受験生で結婚・出産「試験会場のトイレで授乳も」

新開貴子
左から新開さん、実母、夫。結婚後に夫は九州大学に入学。新開さんも福岡で受験勉強をすることに

── 32歳で小学校のころに抱いた夢の再スタートをきるわけですが、医学部受験は難関と言われています。受験勉強はどのように?

 

新開さん:1年目は近所の個人塾に入って、中1の計算問題から始めました。個人に合わせて教えてもらえるので、学びやすかったんです。翌年は塾と並行して、松江市の予備校にも通いました。最初の2年はセンター試験で40%、45%で、合格には程遠かったと思います。3浪目は河合塾にも通いましたが、ここでも2浪目と同じ45%。4浪目は夫が九州大学に入学したため九州の代々木ゼミナールに移りましたが、センター試験は50%に届かない数字でした。

 

── 受験勉強に励んでいるなか、通っていた塾で11歳年下の現在の旦那さんと出会います。2浪していた34歳のときに結婚されたそうですね。

 

新開さん:夫は横浜国立大学数学科を中退し、私と同じく医学部を目指していました。

 

── 夫婦ともに20歳を越え、人生をかけた受験に挑む最中だったと思います。こうした状況でなぜ結婚に踏み切ったのでしょうか。

 

新開さん:年齢的なこともあり、受験生だからといって結婚や出産を先延ばしにはできなかったんです。

 

── 4浪していた36歳のときには長女を出産されますが、出産・子育てと並行して勉強を継続されます。体調は大丈夫でしたか?

 

新開さん:つわりでツラいなか受験勉強をするのは大変でした。
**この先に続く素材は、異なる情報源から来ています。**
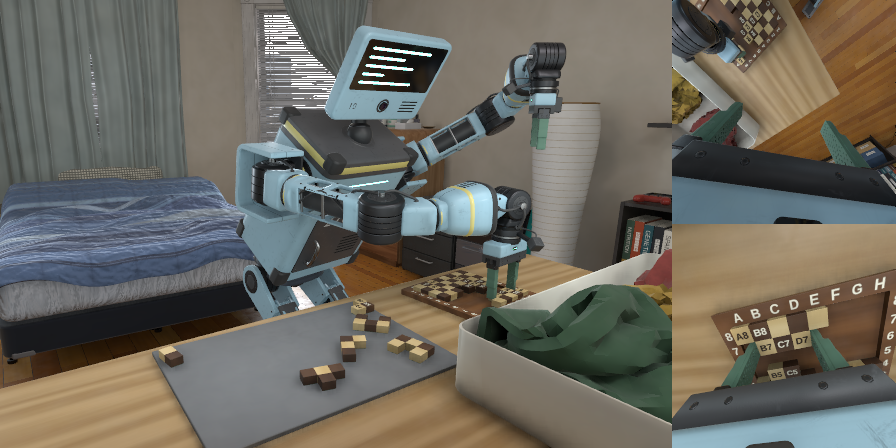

重症悪阻(おそ)といって、何も食べられなくなって脱水症状に陥り、3か月入院したこともあります。出産後も、母乳で胸がパンパンに張って、試験会場のトイレで搾乳することもありました。39歳・7浪目のときに第2子の長男を出産したのですが、このときも同じ状態になりました。

 

── 新開さんが子育てと受験勉強を続けるなか、周囲の反応はどうだったのでしょうか?

 

新開さん:夫は次男なのですが、義理の父が亡くなったとき、葬儀の席で「次男の嫁は働きもせずに受験を続けて、何やってるんだ」と親族から責められたことがあります。ショックで、川辺で朝まで泣きました。その後、 医師になってからは態度が変わって、帰省すると病気や薬の相談をされるなど、頼られるようになりましたが(笑)。

 

でも、家族はみんな応援してくれました。夫は聡明な人ですから、本来なら彼も医学部に合格できていたはずです。でも、私の夢を優先して、当初とは別の大学に進路を変えて、卒業後は一般企業に就職。家族を支える道を選んでくれました。子育ても協力的ですし、試験の対策もしてくれました。

 

私が6浪目のときは夫の仕事の都合で、北海道に引っ越しました。子どもは上の子が3歳になっていて、2番目の子を妊娠していたので、私の母も北海道にきて同居、子どもたちの面倒を見てくれました。母は退職金を全部、私のために使ってくれて、金銭的な援助もしてくれました。兄や義理の父母も島根から手伝いに来てくれて、とても助けられました。7浪目では2番目の子どもが生まれていたので、周りの助けを借りながら子育てと勉強を続けていました。

 

── なぜ、そこまでして医師を目指し続けたのでしょうか?

 

新開さん:困難な状況でも医師になる夢を諦めなかった原動力は、自分のように心をないがしろにして生きている人をひとりでも救いたい、という強い思いと、それが自分自身を救うことになる、という確固たる信念でした。もし、穏やかな10代を過ごしていたら、ここまで強く夢にこだわり続けることはなかったかもしれません。数々の困難な経験があったからこそ、同じように苦しむ人々を救いたいという、揺るぎない使命感が生まれたんです。

 

でも、本音をいえば、こんなに時間がかかるなんて思いもしませんでした。もし、20年もかかると32歳のときに予言されていたら、チャレンジしていなかったと思います。